I Built a Computer Ratings Model for Nebraska High School Sports. Here’s What AI Changed.
How building a ratings model for 500+ Nebraska teams taught me that AI content is a data pipeline problem — and what I still haven't solved.
There are over 500 high school basketball teams in Nebraska when you count boys and girls programs.
Some rating systems exist, but often they do not cover all teams or the weightings seem off. The current point system is blunt: you get the same credit regardless of who you beat. Strength of opponent doesn’t enter into it.
The various other polls are well-regarded, but they’re still human judgment at the end of the day.
What was missing was something comprehensive, covering every class and every program, with a model nuanced enough to reward beating a good team.
The Model Itself
The ratings engine processes tens of thousands of games in a season — more when you factor in the historical data I’ve added over time. It accounts for margin of victory, strength of schedule, home/away splits, and recency. It runs continuously through the season, updating as new results come in.
The data infrastructure is more involved than it might sound. Ratings live in flat JSON files, backed up to Snowflake. Updated standings get pushed to WordPress for the public-facing site. Our sports team accesses a separate internal dashboard built on Streamlit, which pulls directly from GitHub whenever changes are pushed. It’s all connected, and it mostly runs itself, except for new scores I download / upload weekly.
What We Actually Publish
Every week we post updated ratings — a table with current rankings and team stats for every program in the state. That’s the baseline.

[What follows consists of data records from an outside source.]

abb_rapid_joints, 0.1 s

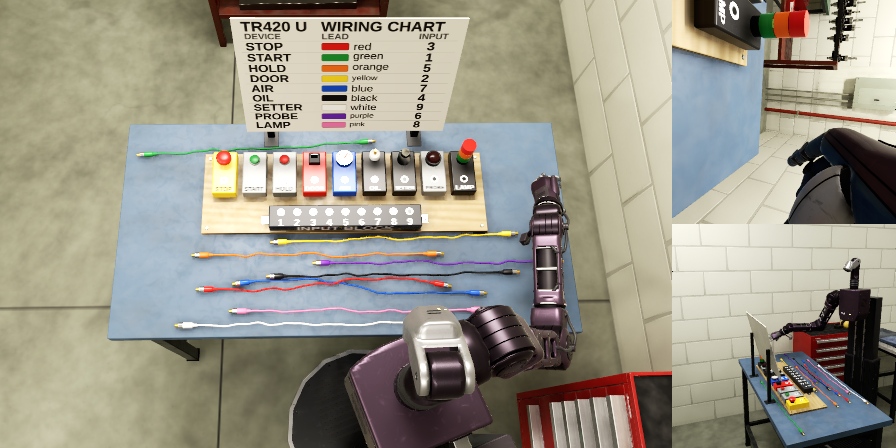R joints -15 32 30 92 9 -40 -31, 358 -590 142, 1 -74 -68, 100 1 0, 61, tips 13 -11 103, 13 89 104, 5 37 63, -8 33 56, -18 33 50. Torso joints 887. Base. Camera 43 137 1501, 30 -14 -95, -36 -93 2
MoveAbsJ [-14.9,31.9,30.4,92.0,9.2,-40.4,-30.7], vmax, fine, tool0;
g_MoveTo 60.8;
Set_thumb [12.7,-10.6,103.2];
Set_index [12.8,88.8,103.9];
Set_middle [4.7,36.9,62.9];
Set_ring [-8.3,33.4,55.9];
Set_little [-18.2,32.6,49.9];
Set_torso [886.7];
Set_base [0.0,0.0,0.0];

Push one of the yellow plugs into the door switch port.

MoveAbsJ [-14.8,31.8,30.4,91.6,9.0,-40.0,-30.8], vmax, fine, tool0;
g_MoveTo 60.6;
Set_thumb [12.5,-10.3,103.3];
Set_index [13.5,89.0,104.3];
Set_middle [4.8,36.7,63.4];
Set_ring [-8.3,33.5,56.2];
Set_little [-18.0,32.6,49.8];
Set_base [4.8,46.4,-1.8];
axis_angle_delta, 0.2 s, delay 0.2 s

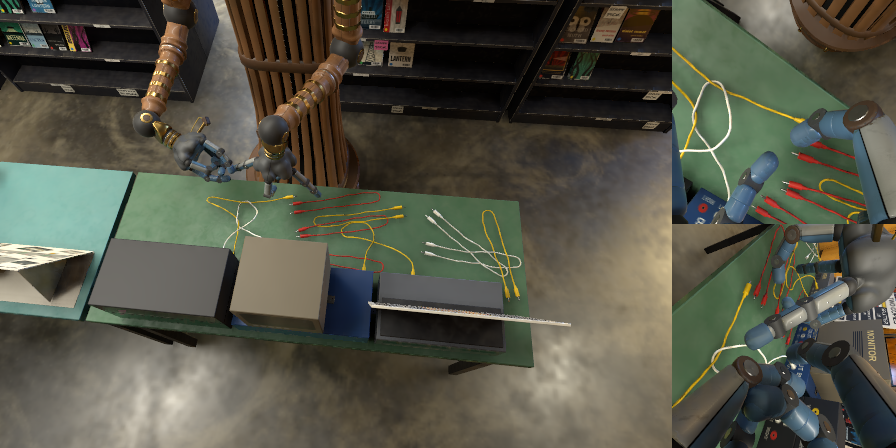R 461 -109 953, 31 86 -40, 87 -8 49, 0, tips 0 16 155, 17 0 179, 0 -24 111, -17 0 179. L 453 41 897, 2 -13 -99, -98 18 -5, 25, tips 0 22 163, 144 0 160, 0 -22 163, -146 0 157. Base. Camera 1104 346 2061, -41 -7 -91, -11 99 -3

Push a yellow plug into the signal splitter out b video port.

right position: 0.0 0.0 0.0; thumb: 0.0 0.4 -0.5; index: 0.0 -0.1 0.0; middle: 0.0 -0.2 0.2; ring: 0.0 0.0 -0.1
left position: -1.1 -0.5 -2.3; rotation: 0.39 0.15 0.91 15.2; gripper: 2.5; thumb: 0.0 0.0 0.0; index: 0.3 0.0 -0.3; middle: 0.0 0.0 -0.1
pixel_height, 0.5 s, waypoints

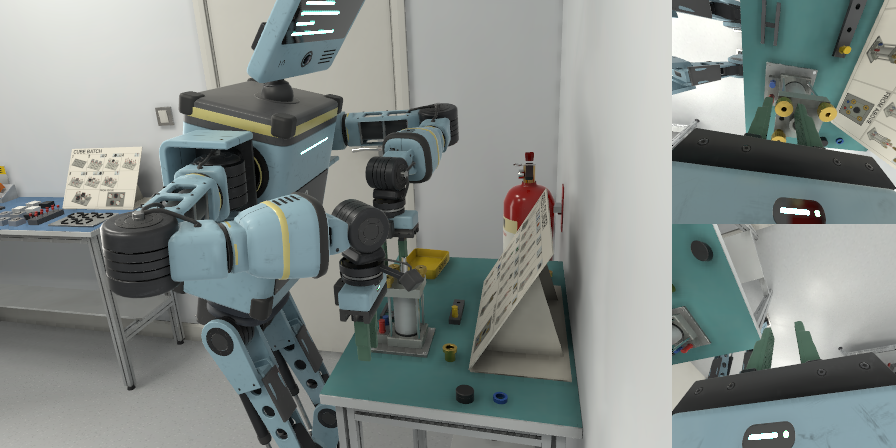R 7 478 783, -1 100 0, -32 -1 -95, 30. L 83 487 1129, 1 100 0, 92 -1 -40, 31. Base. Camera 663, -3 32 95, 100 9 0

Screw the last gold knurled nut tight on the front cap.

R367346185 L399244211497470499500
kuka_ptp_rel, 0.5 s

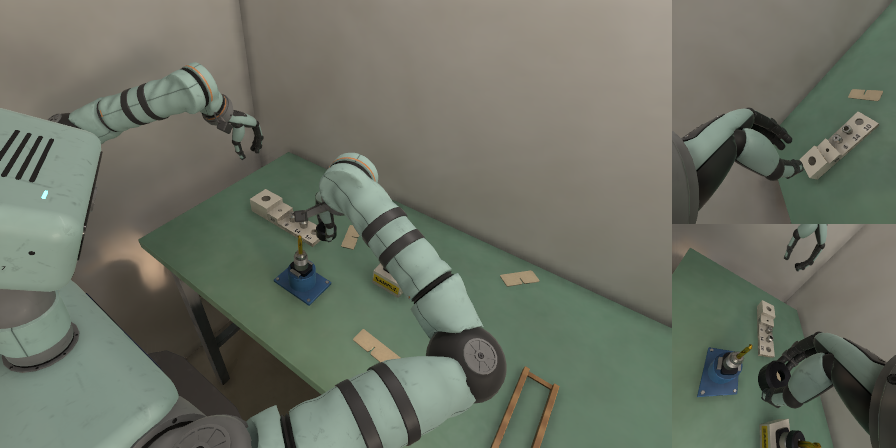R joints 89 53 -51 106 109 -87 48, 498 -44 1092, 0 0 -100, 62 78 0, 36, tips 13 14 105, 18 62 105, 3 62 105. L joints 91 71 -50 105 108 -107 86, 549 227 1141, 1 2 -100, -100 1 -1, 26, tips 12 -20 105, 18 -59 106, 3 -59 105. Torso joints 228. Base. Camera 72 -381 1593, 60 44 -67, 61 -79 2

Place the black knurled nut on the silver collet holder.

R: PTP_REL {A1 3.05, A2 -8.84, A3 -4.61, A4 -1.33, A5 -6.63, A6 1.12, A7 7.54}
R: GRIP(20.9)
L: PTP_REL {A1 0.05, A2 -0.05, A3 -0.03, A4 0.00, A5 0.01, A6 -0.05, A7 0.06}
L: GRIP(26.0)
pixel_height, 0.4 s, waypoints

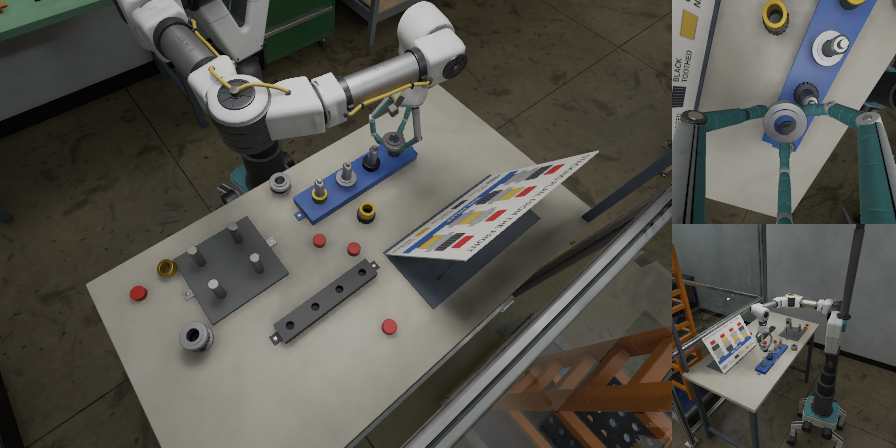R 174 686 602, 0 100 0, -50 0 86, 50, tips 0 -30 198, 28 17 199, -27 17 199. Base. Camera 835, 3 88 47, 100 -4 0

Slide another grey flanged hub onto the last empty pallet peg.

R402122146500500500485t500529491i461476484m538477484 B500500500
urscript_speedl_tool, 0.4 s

But the part I’m most curious about was one we experimented with during Districts. I built automated summary posts that went well beyond a rankings table — detailed recaps of what happened the day or week before, and sometimes previews of the upcoming games worth watching. The data made those posts genuinely useful: ratings context, schedule strength, historical matchup information. Readers could see not just who was ranked where, but why a particular game mattered.
I stopped the automation at State. Our journalists cover that and they do a terrific job — it’s all in one place in Lincoln, which makes it manageable in a way that the full regular season isn’t. The automation exists to provide coverage that otherwise couldn’t due to scale. Where great human coverage already exists, it should stay human.

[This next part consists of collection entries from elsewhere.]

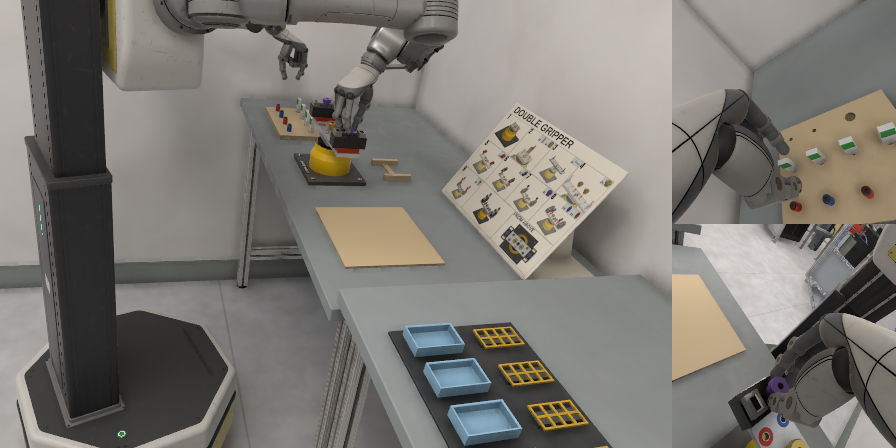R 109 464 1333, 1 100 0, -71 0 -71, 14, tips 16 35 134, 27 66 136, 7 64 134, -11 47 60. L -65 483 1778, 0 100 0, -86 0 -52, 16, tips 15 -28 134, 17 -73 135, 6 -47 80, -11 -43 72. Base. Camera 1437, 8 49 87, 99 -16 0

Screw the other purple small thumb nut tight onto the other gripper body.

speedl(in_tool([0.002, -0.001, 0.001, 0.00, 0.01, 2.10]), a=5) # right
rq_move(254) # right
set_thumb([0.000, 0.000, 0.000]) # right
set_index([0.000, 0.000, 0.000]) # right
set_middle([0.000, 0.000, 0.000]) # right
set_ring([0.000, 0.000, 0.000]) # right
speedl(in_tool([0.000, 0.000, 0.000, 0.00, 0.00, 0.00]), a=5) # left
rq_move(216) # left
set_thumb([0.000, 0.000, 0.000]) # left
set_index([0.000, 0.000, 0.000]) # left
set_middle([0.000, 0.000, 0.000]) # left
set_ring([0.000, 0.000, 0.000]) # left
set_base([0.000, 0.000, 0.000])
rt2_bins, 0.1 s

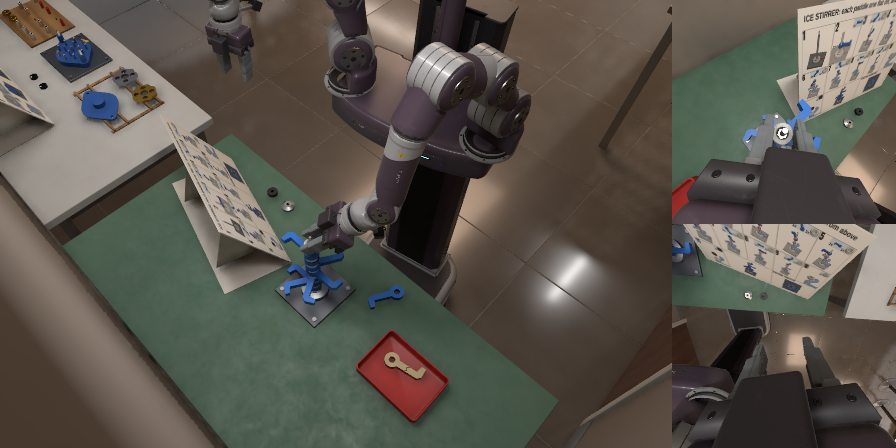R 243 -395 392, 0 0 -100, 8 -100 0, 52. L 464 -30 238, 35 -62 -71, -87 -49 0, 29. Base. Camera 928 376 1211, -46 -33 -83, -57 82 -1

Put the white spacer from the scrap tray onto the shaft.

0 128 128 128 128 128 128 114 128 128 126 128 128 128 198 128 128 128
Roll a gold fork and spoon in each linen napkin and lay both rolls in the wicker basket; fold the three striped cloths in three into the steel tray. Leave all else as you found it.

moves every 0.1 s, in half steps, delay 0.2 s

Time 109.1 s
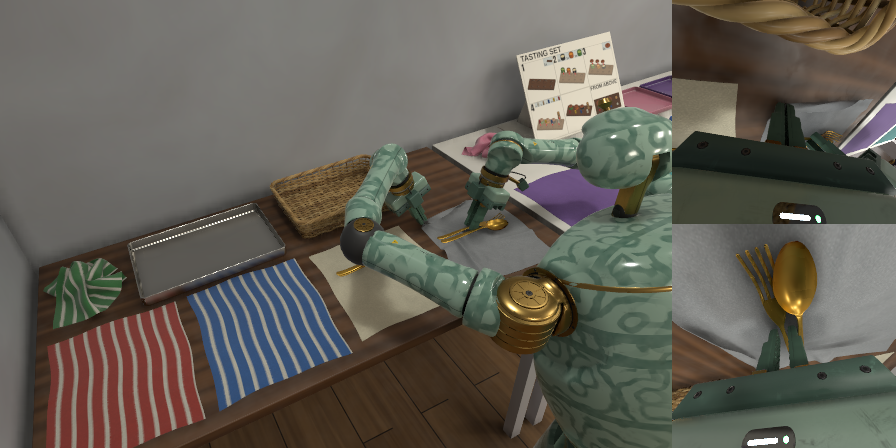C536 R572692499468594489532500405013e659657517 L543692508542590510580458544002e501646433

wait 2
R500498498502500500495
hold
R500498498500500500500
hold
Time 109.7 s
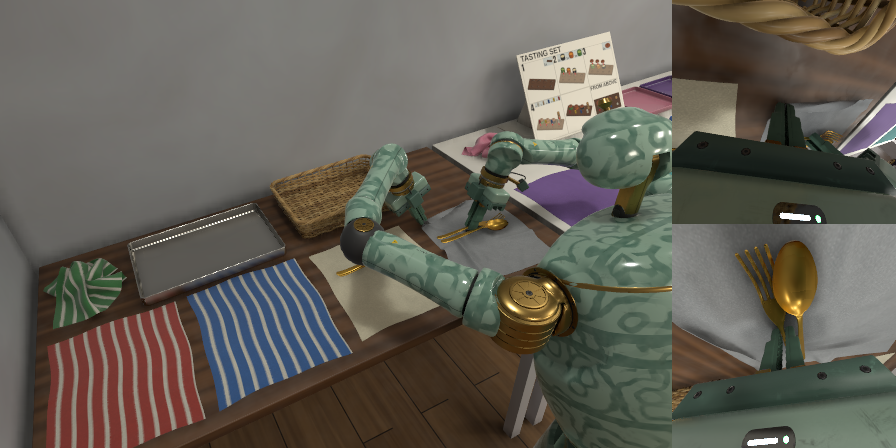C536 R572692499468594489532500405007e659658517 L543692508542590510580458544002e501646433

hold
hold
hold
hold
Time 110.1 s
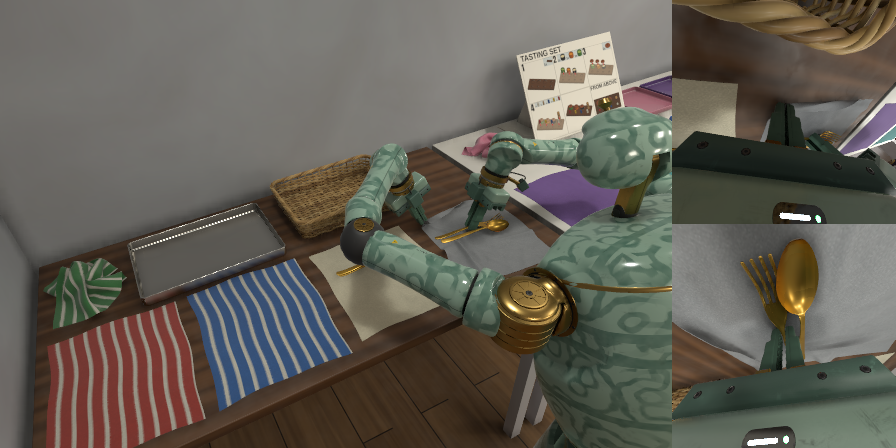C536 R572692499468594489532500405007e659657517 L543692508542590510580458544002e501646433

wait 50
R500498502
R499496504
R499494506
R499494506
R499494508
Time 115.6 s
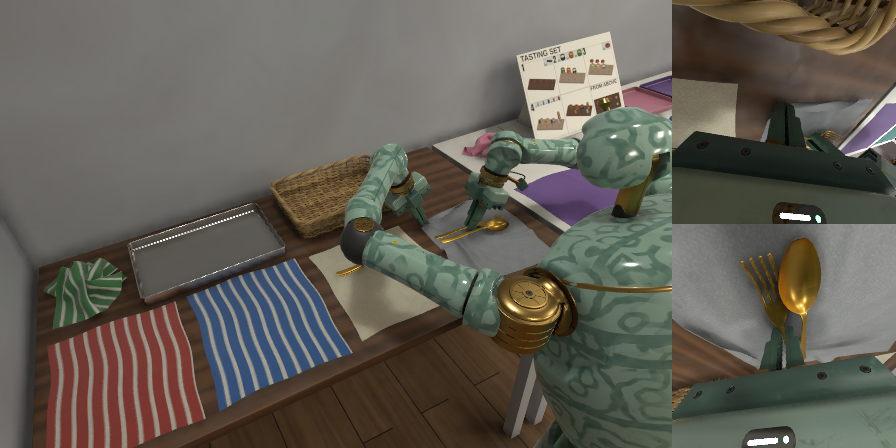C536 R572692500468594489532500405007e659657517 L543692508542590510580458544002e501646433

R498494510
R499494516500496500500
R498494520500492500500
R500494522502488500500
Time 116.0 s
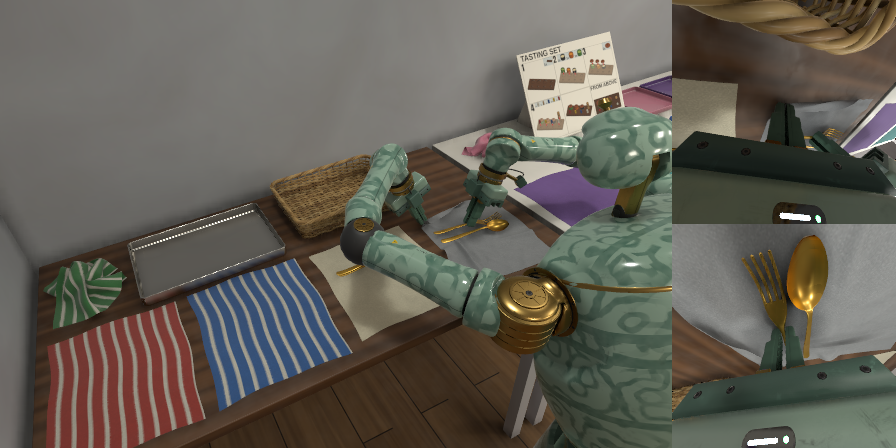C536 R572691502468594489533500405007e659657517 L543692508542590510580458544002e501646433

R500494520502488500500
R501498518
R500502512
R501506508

The result isn’t Pulitzer-worthy prose. But it’s real, accurate, contextual coverage for a game between two small-town teams in Class D that would otherwise get few, if any, words written about it. And we leave the real story-telling to our wonderfully talented journalists.
What I’ve Actually Learned
Structured data is the real unlock. The quality of AI-generated sports content is almost entirely determined by the quality of the data behind it. Generic prompts produce generic output. When you give the model actual ratings, actual opponent context, actual historical results — the output gets genuinely useful fast. The Districts posts worked because the data was rich, not because the prompts were clever.
The pipeline matters more than the model. The more important question was never which LLM to use — it was how to get the right context into the right place at the right time. Building the data infrastructure that makes that possible is most of the work. The model selection is almost an afterthought once the pipeline is solid.
Niche is an advantage. Nebraska high school sports is a small domain. That means I can build something extremely specific — context that a general-purpose AI tool would never have — and that specificity is what makes the outputs valuable. The more I lean into the niche, the better everything gets.
Know when to step back. Automation should fill gaps, not replace things that are already working. Stopping at State wasn’t a limitation — it was the right call.
What I Still Haven’t Figured Out
Quality control at scale. The automation works. But I don’t have a great system for knowing when an individual output is off — a weird inference, a thin preview that doesn’t have enough to say — without reading every one. I’m still relying too much on spot-checking.
Getting data in is still a manual step. The source data is essentially uncrawlable — the volume is too high, the structure makes automated scraping brittle, and there's no API. I've looked. There's no clean way to get it at scale even if you're willing to pay for it. The current process isn't terrible: I download 12 files each week, drop them in a folder, and the system takes it from there. But it's a manual dependency in what is otherwise a fairly automated pipeline, and it's the part I'd most like to solve long term — even though I'm not sure there's a good solution yet.
When to just not publish. The automated District posts worked because there was always something worth saying — upsets to recap, marquee matchups to preview, outliers worth calling out. But not every stretch of the season is like that. Some weeks are quiet. The unsolved problem is building logic that recognizes when there isn't enough genuinely interesting material to justify a post — and skips it — rather than publishing something thin just to maintain cadence. Right now that's still a judgment call for the journalists, although they do have an internal command center where they can sift through all kinds of interesting data to support their writing.
Where It’s Going
The ratings model is mature. The Districts automation proved the concept. The longer-term vision is consistent, data-backed coverage for more Nebraska sports.
AI isn’t making that possible because it’s magic. It’s making it possible because it finally closes the gap between having the data and doing something useful with it.
That gap was always the problem. Turns out it was an infrastructure problem all along.
This newsletter is about being an AI engineer generalist — building real things across different domains, figuring out what works, and being honest about what doesn’t. NEBPreps Computer Ratings is one of many projects. More on the others soon.